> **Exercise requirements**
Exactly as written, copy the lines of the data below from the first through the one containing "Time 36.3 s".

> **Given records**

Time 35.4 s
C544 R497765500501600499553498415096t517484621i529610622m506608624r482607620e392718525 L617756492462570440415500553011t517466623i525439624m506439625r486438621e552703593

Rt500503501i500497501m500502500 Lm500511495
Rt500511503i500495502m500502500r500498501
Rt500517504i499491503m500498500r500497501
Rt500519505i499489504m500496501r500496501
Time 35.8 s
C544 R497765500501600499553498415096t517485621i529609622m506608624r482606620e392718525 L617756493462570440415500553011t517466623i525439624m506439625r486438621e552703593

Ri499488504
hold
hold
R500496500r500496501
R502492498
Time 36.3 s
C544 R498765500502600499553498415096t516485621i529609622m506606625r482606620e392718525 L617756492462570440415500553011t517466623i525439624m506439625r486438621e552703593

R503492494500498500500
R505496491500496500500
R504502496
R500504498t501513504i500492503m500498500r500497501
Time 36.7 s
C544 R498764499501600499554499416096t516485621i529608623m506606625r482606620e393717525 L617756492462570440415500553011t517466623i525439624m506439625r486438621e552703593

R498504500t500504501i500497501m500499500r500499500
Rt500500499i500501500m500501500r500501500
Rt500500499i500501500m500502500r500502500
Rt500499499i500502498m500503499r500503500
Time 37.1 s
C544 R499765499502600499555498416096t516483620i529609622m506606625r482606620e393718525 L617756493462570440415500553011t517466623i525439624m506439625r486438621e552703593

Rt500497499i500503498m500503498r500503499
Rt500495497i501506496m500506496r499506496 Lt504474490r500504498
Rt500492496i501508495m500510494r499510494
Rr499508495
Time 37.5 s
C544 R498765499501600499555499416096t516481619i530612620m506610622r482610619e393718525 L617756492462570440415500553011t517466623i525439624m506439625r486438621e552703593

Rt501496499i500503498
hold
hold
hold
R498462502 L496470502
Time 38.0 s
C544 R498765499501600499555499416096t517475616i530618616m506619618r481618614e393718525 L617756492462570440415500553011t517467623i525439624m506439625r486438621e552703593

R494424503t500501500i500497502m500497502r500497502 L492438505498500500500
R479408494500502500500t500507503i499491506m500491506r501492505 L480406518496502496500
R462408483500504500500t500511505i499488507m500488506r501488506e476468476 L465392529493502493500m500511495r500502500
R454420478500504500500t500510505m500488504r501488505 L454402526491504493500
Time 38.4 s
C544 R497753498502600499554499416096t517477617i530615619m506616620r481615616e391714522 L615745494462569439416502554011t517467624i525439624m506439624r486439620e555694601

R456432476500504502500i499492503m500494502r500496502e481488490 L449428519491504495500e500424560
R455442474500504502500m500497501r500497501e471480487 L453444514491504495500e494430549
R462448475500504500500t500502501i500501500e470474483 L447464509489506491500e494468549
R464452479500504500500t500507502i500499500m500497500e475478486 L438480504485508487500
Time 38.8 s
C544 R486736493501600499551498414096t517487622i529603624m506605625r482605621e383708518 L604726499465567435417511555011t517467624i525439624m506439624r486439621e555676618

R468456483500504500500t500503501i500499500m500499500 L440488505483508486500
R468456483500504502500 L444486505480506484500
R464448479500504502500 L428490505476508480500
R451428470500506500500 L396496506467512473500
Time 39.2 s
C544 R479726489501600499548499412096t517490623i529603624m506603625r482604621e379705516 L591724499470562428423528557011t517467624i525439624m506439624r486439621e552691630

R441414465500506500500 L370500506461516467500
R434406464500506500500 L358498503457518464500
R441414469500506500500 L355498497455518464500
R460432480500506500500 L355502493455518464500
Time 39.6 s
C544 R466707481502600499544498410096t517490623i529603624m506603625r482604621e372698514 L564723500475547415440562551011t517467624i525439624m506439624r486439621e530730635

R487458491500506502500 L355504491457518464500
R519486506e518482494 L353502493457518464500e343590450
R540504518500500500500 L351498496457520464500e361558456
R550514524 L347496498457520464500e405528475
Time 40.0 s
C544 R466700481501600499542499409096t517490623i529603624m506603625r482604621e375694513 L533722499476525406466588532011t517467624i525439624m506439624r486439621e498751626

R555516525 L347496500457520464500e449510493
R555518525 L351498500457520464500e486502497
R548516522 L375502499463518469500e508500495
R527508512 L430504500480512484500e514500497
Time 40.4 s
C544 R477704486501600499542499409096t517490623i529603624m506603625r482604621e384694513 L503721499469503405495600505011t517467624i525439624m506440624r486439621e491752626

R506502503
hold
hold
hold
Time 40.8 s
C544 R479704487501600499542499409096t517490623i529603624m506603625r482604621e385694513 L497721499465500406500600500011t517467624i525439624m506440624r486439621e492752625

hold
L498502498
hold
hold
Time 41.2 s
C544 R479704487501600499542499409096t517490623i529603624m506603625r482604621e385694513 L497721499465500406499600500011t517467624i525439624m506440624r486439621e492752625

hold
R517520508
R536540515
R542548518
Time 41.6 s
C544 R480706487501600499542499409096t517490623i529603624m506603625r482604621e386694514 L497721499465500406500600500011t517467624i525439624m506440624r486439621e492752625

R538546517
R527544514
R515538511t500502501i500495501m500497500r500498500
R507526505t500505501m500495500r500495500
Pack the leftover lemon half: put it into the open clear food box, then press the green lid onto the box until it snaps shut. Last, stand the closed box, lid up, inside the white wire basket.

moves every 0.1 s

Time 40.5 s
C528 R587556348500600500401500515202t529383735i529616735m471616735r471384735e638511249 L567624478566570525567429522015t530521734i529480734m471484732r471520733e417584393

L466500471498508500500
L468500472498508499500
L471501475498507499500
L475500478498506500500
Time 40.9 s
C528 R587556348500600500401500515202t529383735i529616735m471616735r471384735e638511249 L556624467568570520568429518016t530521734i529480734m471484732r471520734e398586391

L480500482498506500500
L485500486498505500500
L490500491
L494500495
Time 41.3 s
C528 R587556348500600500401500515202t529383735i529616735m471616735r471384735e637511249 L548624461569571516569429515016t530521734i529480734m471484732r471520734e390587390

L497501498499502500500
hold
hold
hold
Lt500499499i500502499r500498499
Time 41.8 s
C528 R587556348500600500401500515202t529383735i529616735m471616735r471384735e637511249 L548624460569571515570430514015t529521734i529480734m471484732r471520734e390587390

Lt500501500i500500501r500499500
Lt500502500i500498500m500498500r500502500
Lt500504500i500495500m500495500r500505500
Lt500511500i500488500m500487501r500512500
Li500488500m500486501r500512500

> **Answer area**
Time 35.4 s
C544 R497765500501600499553498415096t517484621i529610622m506608624r482607620e392718525 L617756492462570440415500553011t517466623i525439624m506439625r486438621e552703593

Rt500503501i500497501m500502500 Lm500511495
Rt500511503i500495502m500502500r500498501
Rt500517504i499491503m500498500r500497501
Rt500519505i499489504m500496501r500496501
Time 35.8 s
C544 R497765500501600499553498415096t517485621i529609622m506608624r482606620e392718525 L617756493462570440415500553011t517466623i525439624m506439625r486438621e552703593

Ri499488504
hold
hold
R500496500r500496501
R502492498
Time 36.3 s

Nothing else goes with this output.